CERTIFICATION PURSUANT TO
18 U.S.C. SECTION 1350,
AS ADOPTED PURSUANT TO
SECTION 906 OF THE SARBANES-OXLEY ACT OF 2002

     In connection with the annual report of Medicis Pharmaceutical Corporation (the “Company”) on Form 10-K for the year ended December 31, 2009, as filed with the Securities and Exchange Commission on the date hereof (the “Report”), I, Richard D. Peterson, Chief Financial Officer of the Company, certify to the best of my knowledge, pursuant to 18 U.S.C. Section 1350, as adopted pursuant to Section 906 of the Sarbanes-Oxley Act of 2002, that:

(1)	The Report fully complies with the requirements of Section 13(a) or 15(d) of the Securities Exchange Act of 1934; and
(2)	The information contained in the Report fairly presents, in all material respects, the financial conditions and results of operations of the Company for the periods presented.

/s/ RICHARD D. PETERSON  

Richard D. Peterson 

Executive Vice President, Chief Financial Officer
and Treasurer 

March 1, 2010 

A signed original of this written statement required by Section 906, or other document authenticating, acknowledging, or otherwise adopting the signature that appears in typed form within the electronic version of this written statement required by Section 906, has been provided to Medicis Pharmaceutical Corporation and will be retained by Medicis Pharmaceutical Corporation and furnished to the Securities and Exchange Commission or its staff upon request.

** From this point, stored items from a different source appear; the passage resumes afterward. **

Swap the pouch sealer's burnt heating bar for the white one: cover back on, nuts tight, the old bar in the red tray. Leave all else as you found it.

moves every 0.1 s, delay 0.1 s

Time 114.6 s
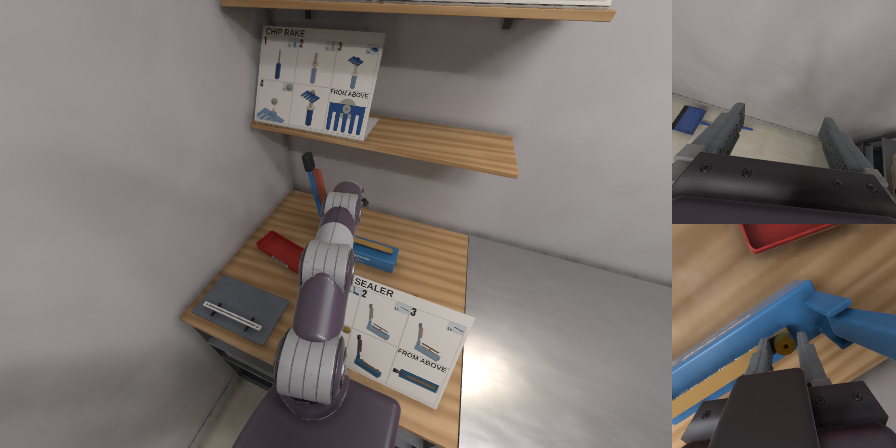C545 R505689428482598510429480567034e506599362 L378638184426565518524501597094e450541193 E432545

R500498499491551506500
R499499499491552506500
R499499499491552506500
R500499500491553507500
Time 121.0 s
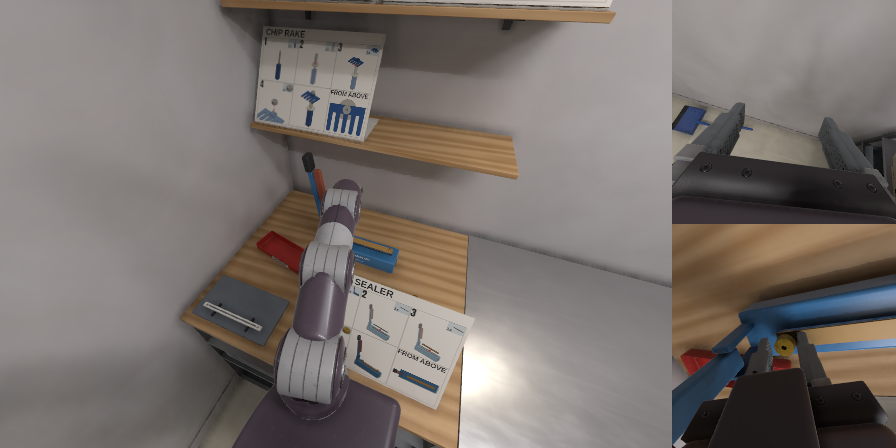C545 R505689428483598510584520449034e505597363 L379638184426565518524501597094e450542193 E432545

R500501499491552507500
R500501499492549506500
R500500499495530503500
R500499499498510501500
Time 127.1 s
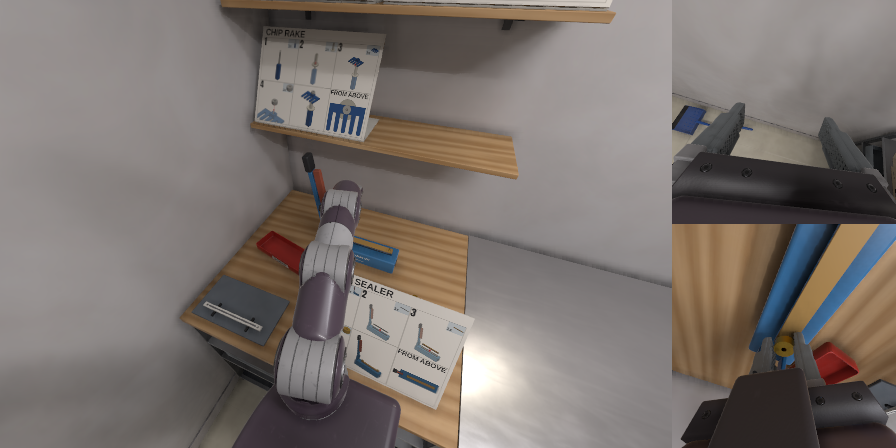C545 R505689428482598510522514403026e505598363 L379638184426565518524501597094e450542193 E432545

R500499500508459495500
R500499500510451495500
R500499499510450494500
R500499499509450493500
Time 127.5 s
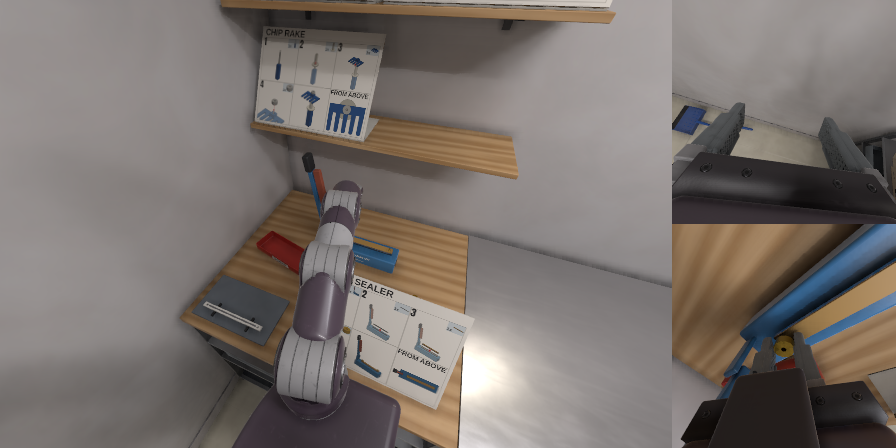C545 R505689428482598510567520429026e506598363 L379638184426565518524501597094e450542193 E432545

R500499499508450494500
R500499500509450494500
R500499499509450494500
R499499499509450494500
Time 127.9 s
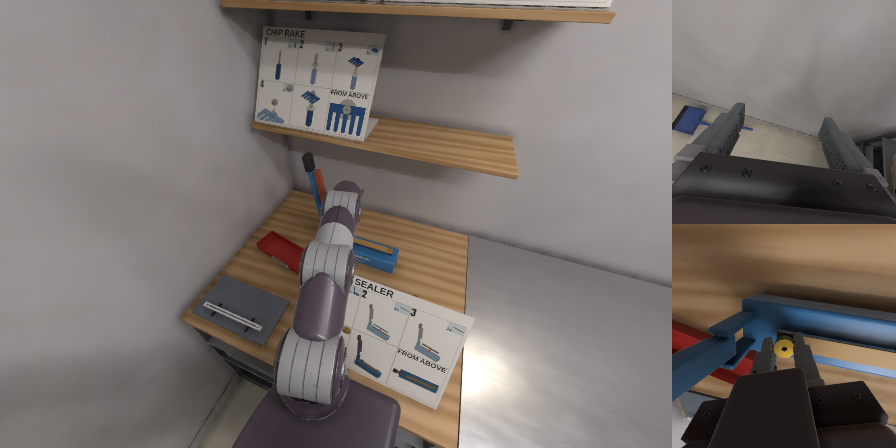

This certification accompanies this Report on Form 10-K pursuant to Section 906 of the Sarbanes-Oxley Act of 2002 and shall not, except to the extent required by such Act, be deemed filed by the Company for purpose of Section 18 of the Securities Exchange Act of 1934, as amended (the “Exchange Act”). Such certification will not be deemed to be incorporated by reference into any filing under the Securities Act of 1933, as amended, or the Exchange Act, except to the extent that the Company specifically incorporates it by reference.